Of course, I didn’t stop at the wooden shit, I bought a bunch of other needless apparel as well. I tried to keep it to items that I’m going to be wearing for presentations next week in New York, but ended up buying several cute tank- and wrap-type tops as well. Nice for dates….if I could ever get any. Not so great for big-wig presentations. Picture me walking into the room in a strapless wrap-tie bustier type getup and a bunch of wooden accessories. Sure.

So to balance things out, I did buy the greatest black skirt with the frothiest petticoat underneath! It’s so fabulous!! And then of course, I had to get the strappy heels to go with. Top it with a crisp cotton fitted dress shirt, and voila! Presentation perfection!

So yeah, several hours and many hundreds of dollars later…I don’t know if I feel better, but my closet is bulging. Even after I finally did the winter/spring closet swap this evening.
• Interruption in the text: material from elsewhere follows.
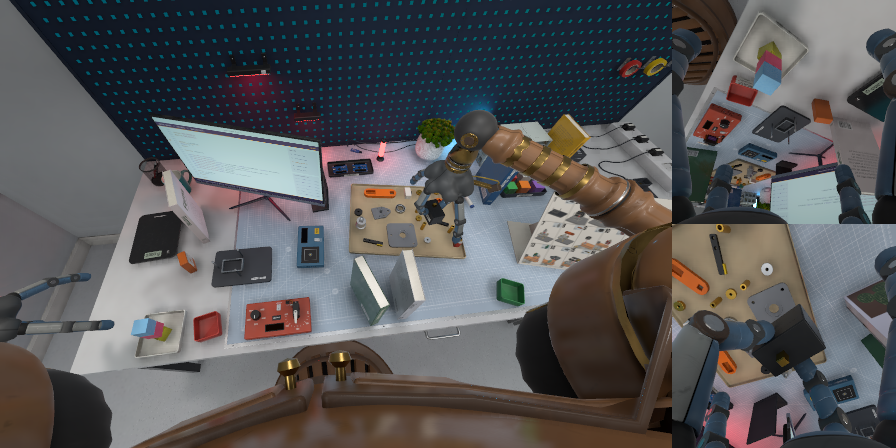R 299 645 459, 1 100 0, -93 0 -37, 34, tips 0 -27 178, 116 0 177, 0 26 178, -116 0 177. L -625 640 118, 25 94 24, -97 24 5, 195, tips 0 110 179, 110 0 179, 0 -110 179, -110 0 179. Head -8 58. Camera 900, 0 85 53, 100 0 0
Now I’m doing laundry. There are currently 24 pairs of panties hanging to dry on the rack in the hallway. Does that say anything about how often I do laundry? I’m going commando at the moment.

Speaking of which, in honor of Memorial Day, I actually did something memorious (?). I went to a war memorial yesterday. The thought just struck me like a strange urge, and I’d gone out there once with Q, but when we went, the museum part was closed and the observation deck was too, so I figured that everything had to be open this weekend, right? And it was.

The weather was perfect, but I’d worn the wrong shoes for climbing a lot of steps and then walking around on a grassy knoll-type area (really high wedges on really bumpy terrain), so I went to the museum part and that’s when I just got even more depressed and down. Nothing like reading about death, destruction, and the ripping apart of nations, eh? I know that the purpose of having this long weekend is to remember those who have fought and paid the ultimate price, but ugh. I don’t know if I’ve ever REALLY thought about it that deeply.

And then I saw this elderly woman accidentally fall down on some of the steps. Several people crowded around, and I could just feel her pain. I think she hurt herself pretty badly because an ambulance was eventually called and they took her away on a stretcher. I felt the strongest urge to cry right then. I could feel it welling up inside.

And then last night I finished reading The Kite Runner at about 2am, and I just sat in my bed and the tears freely rolled down my cheeks.

It’s been a long time since I’ve had a good cry, but that one wasn’t all that great. I’m not done. I don’t feel cleansed yet. I predict a flood sometime in the near future.

Damn. The dryer just buzzed. Gotta go tend to the chores.